Ульф покачал головой.

– Конечно же нет, госпожа Хёгфорс.

Тогда она решилась:

– Как вы думаете, почему он так себя повел, господин Варг? Скажите мне, если вы можете это объяснить. Потому что Мартин совершенно точно не мог услышать, как они разговаривают на чужом языке – при его-то глухоте. И почему же тогда он ощетинился и зарычал? Я скажу вам, что я думаю. Я думаю, он понял. Собаки понимают такие вещи – они понимают даже то, что нам, людям, недоступно. Они подхватывают эмоции, вибрации – называйте, как хотите, – которые мы даже не замечаем.
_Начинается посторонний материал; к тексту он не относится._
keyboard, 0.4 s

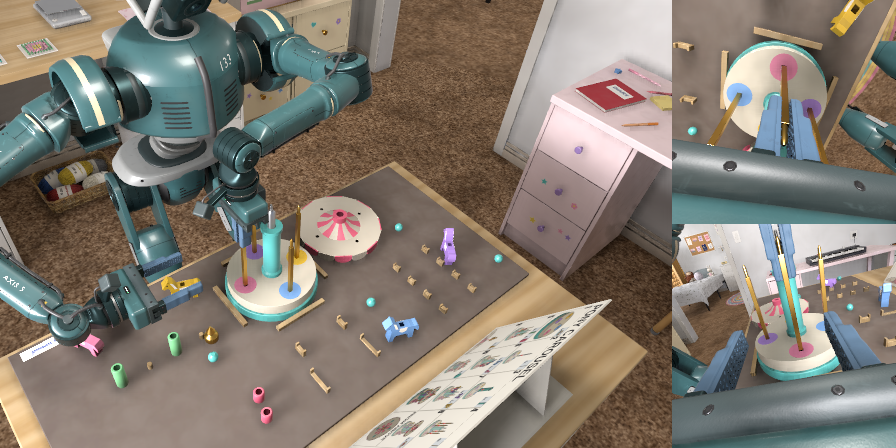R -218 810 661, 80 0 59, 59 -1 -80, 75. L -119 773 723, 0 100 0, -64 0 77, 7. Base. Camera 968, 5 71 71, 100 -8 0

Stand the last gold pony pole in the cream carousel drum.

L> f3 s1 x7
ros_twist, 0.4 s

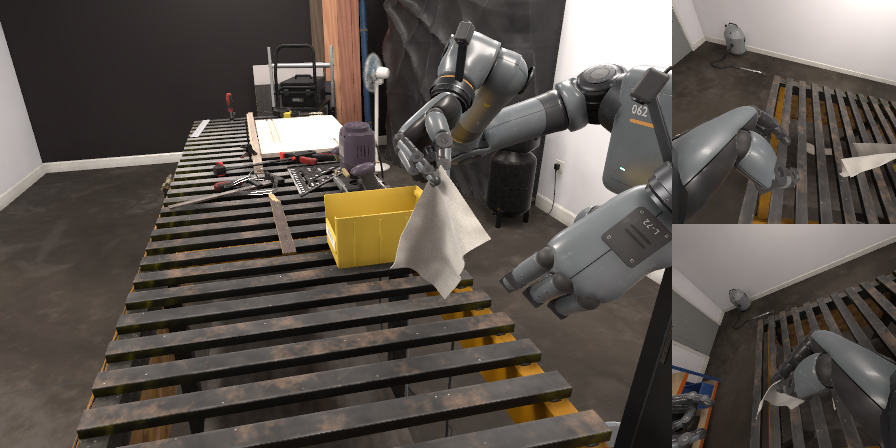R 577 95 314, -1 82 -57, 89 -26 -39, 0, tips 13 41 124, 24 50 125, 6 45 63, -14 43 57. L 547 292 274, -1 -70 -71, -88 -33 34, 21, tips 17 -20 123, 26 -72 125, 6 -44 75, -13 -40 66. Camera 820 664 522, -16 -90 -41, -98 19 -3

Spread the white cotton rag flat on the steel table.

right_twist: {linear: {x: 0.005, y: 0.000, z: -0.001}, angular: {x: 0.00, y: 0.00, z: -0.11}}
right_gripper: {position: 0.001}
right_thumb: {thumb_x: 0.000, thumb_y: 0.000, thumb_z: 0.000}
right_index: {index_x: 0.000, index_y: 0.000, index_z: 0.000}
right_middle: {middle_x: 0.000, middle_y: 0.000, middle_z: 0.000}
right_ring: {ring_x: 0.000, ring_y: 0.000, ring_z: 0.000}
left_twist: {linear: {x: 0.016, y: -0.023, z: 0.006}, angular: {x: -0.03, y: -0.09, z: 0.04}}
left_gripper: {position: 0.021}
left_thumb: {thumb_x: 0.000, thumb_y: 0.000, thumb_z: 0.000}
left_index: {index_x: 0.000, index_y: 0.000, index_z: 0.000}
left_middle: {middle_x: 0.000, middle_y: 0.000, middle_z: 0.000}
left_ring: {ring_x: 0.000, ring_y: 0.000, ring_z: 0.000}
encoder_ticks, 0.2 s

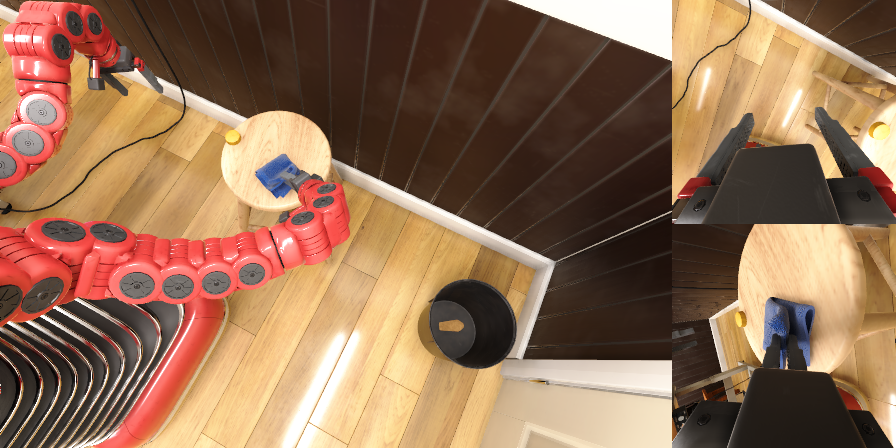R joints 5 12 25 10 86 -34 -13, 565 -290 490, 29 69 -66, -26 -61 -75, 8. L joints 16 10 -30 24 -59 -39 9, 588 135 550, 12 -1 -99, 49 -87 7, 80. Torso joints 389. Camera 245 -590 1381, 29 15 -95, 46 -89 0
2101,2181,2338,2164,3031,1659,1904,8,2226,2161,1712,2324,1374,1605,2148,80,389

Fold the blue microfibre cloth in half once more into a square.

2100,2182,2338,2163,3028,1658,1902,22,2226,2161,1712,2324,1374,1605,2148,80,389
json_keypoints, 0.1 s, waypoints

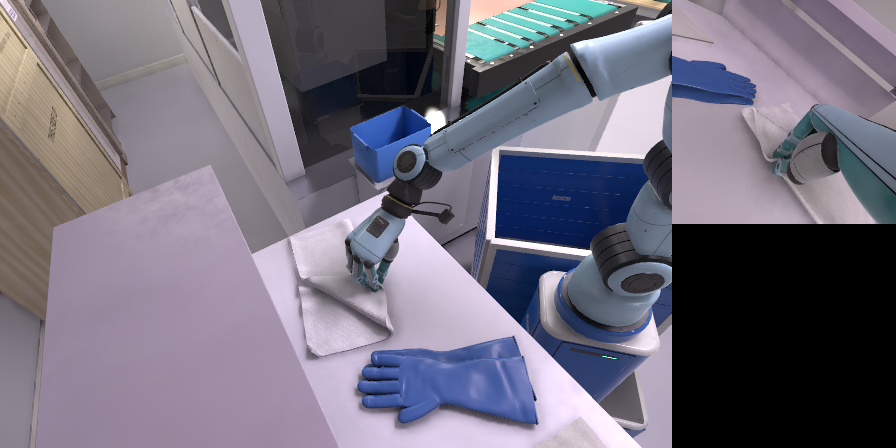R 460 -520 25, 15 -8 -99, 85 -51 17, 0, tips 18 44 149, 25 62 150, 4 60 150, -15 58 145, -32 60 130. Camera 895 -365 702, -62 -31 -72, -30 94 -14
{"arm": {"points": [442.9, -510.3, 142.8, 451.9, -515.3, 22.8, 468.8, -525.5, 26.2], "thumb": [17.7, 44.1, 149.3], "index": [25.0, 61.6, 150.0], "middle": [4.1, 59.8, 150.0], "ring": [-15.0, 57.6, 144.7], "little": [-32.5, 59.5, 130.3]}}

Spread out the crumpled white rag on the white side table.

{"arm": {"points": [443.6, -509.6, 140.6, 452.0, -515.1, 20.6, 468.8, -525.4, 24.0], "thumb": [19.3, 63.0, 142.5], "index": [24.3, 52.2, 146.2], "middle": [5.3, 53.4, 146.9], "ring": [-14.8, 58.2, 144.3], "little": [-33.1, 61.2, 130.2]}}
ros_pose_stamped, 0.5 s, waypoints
– И Мартин почувствовал что-то необычное, так?

– Так.

Ульф посмотрел вниз, на Мартина, и тот, глядя на него в ответ, вежливо стукнул хвостом.

– Уж и не знаю, госпожа Хёгфорс, – сказал Ульф. – Вполне может быть, что он уловил что-то в вашем поведении. Он мог почувствовать, что вам неприятны…

Тут госпожа Хёгфорс его прервала:

– Я не испытываю к русским никакой неприязни, господин Варг. Я держусь с ними настороже, потому что для этого есть все причины. Я держусь настороже, потому что они вечно что-то замышляют. Вот и все. Я первой готова признать, что некоторые русские ни в чем не виноваты, или, по крайней мере, мы не знаем, виноваты они или нет, а презумпцию невинности никто не отменял. Но факт есть факт: русские строили козни всегда. Как сказал Хёгфорс про Русско-шведскую войну, не мы ее начали…

Ульф закрыл глаза. Нет. Это попросту было неправдой, и в душе у него – в душе человека, всегда готового вступиться за истину, – все восстало. Он открыл глаза и увидел, что госпожа Хёгфорс вся подобралась, явно ожидая возражений.